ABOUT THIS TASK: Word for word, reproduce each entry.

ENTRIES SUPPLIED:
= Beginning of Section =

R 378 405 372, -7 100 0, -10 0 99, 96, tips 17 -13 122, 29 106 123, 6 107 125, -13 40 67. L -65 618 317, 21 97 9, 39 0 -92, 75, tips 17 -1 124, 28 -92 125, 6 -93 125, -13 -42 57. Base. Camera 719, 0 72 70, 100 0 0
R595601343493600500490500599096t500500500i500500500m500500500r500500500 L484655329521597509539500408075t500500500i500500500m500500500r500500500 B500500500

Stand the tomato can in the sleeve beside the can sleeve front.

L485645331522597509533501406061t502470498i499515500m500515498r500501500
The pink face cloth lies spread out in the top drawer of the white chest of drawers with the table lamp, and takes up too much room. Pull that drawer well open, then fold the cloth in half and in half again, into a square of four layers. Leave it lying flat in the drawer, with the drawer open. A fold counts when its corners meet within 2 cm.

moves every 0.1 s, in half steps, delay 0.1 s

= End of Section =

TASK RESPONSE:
R 378 405 372, -7 100 0, -10 0 99, 96, tips 17 -13 122, 29 106 123, 6 107 125, -13 40 67. L -65 618 317, 21 97 9, 39 0 -92, 75, tips 17 -1 124, 28 -92 125, 6 -93 125, -13 -42 57. Base. Camera 719, 0 72 70, 100 0 0
R595601343493600500490500599096t500500500i500500500m500500500r500500500 L484655329521597509539500408075t500500500i500500500m500500500r500500500 B500500500

Stand the tomato can in the sleeve beside the can sleeve front.

L485645331522597509533501406061t502470498i499515500m500515498r500501500
The pink face cloth lies spread out in the top drawer of the white chest of drawers with the table lamp, and takes up too much room. Pull that drawer well open, then fold the cloth in half and in half again, into a square of four layers. Leave it lying flat in the drawer, with the drawer open. A fold counts when its corners meet within 2 cm.

moves every 0.1 s, in half steps, delay 0.1 s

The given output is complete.